I believe there is an issue with running a Docker container through Octopus. The problem is simply the lack of parameterization in the “docker run” command, specifically regarding the “–user” argument.
Jumping in for Finnian as he is off shift at the moment and something rang a bell from your previous comment.
You did actually put a request in for this ages ago which resulted in us creating this GitHub issue and subsequently fixing it allowing non-root users to be able to run our docker images.
But I recalled our lead engineer recently saying something about a non-root user and docker. I then found the forum post where he mentioned what the issue was, whilst this is not directly related to the work folder I do believe it is a similar issue you are seeing, just on a different folder:
The problem stemming from the fact we don’t add the octopus user to the subuid/subgid files - it’s currently on the backlog, and the team will get this fixed up at the earliest opportunity.
You mentioned:
Later, we noticed that Tentacle was logging a message on the machine indicating a lack of permissions.

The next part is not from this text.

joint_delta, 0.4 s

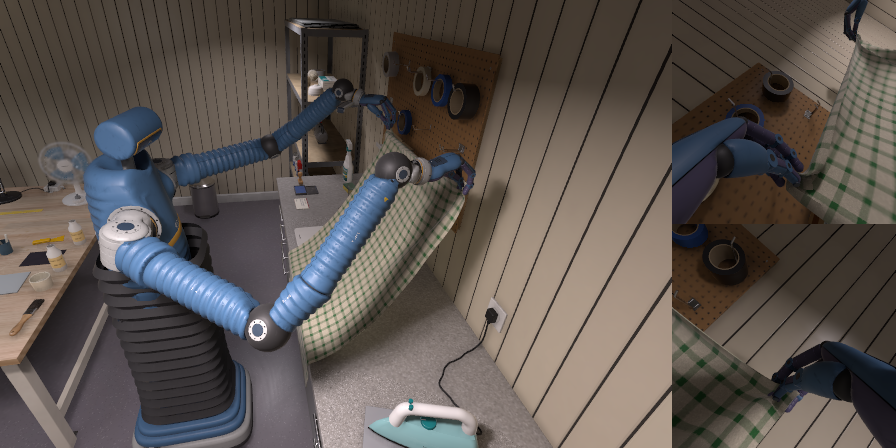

We turned out that the data in the Works folder was owned by the root user
So it might be the case we need to add the octopus user to the work folder too alongside the subuid/subgid files?
I will add this to the discussion with Finnian and the engineers and see if that is the issue and if so we can hopefully get that fixed for you and other users, I have not heard of other users having this issue but it might be they just have not noticed the work folder not being cleaned out properly.
We will be in touch when we have an update for you,
Kind Regards,
Clare
Cheers for confirming that, that’s the same process I’ve done on my end however I did notice the docker docs indicate these users still have root-level permissions so I thought I’d double check: Linux post-installation steps for Docker Engine | Docker Docs
The docker group grants root-level privileges to the user.
I’ve finally managed to reproduce the files being created by the root user not clearing by adding a Package Reference to a Script step that’s configured to be extracted:
And using the following dockerfile I was able to get the files created in the container to be owned by the non-root user that I had added to the docker group, which I’ve confirmed get cleaned up afterwards:
FROM octopusdeploy/worker-tools:ubuntu.22.04
# Add a new user "finnocto" with user id 1001
RUN useradd -u 1001 finnocto
# Change to non-root privilege
USER finnocto
I’ll keep digging into this and see if there’s an issue or improvement to be made here, as it’s not ideal having drives fill up, but hope that helps in the meantime!
Feel free to reach out with any questions or if I can clarify anything at all!
I tested your solution, and it works, but under certain conditions. The user inside the container, as well as on the Linux host, must have the same UID. Otherwise, the deployment encounters permission issues with files.